Development and Optimization of YOLOv12 for Autonomous Vehicle Navigation Systems

Authors

  • Dian Ramadhani Universitas Riau
  • Muhammad Muttakin Universitas Riau
  • Hidayat Hatta Irsyad Universitas Riau
  • Edi Susilo Universitas Riau
  • Rahmat Rizal Andi Universitas Riau

DOI:

https://doi.org/10.57152/malcom.v6i2.2634

Keywords:

Autonomous Vehicles, Computer Vision, Intelligent Transportation Systems, Object Detection, YOLOv12

Abstract

This study develops and enhances a YOLOv12-based object detection model for autonomous vehicle perception on Indonesian highways, addressing limitations of earlier research that lacked realistic traffic scenarios and field validation. The Roboflow dataset contains 29 object classes, including vehicles, pedestrians, and traffic signs, with existing annotations. Preprocessing included data quality assessment, image resizing, dataset split validation, annotation format conversion, and data augmentation to improve training performance. Eight training configurations were evaluated by varying learning rate, batch size, and optimizer. Initial comparisons showed YOLOv12 significantly outperformed SSD, achieving mAP50 of 0.978 and mAP50–95 of 0.831, compared to SSD’s 0.816 and 0.639. SGD consistently provided more stable and accurate performance than Adam.
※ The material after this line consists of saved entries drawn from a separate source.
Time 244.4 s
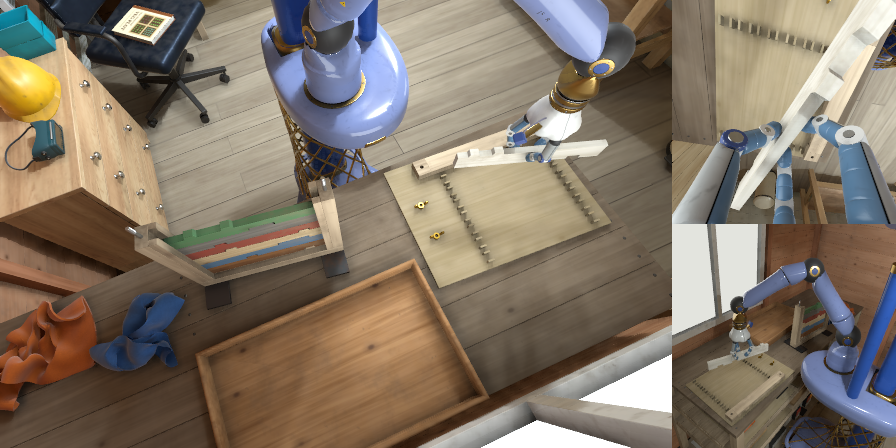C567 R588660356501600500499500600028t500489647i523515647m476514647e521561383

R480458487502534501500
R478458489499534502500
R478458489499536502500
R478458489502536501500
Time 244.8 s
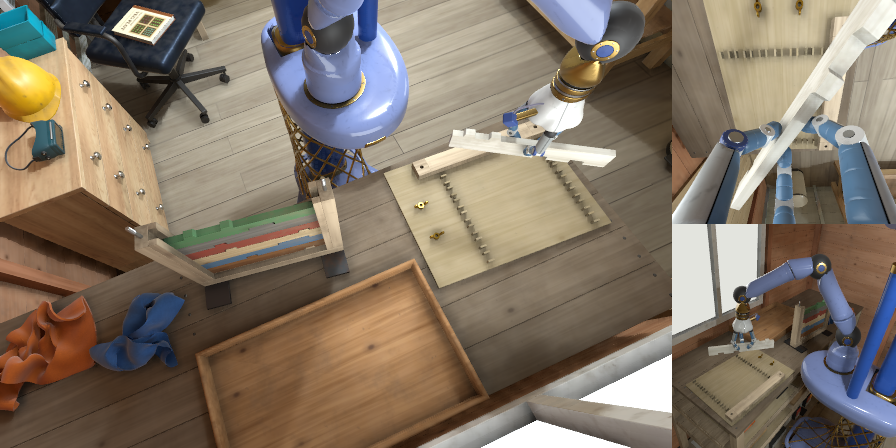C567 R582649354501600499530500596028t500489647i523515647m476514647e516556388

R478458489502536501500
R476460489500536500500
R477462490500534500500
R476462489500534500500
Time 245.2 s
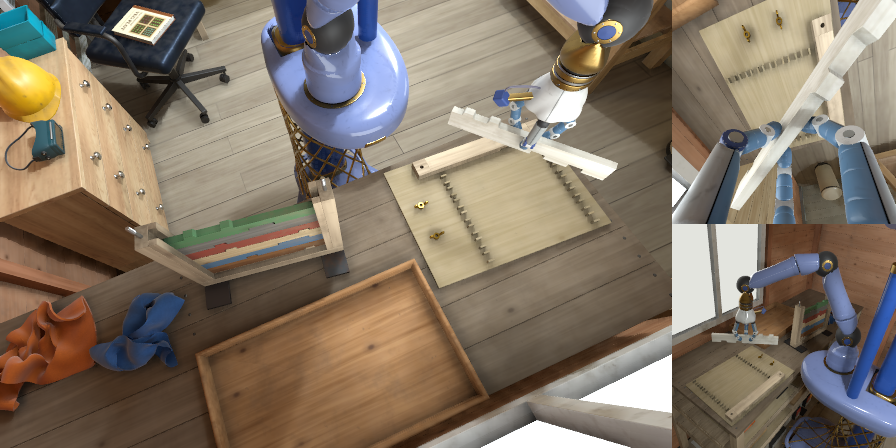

The best model used SGD with a learning rate of 0.001 and batch size of 16, achieving precision of 0.952, recall of 0.955, mAP50 of 0.974, and mAP50–95 of 0.834. Field testing confirmed strong detection of pedestrians and traffic signs, although challenges remained with small and overlapping objects. Future work should improve small-object detection, expand dataset diversity, and explore advanced architectures or hybrid optimization strategies. These findings support YOLOv12 as a reliable foundation for safer, more efficient self-driving perception systems tailored to Indonesia’s complex road environments in real conditions.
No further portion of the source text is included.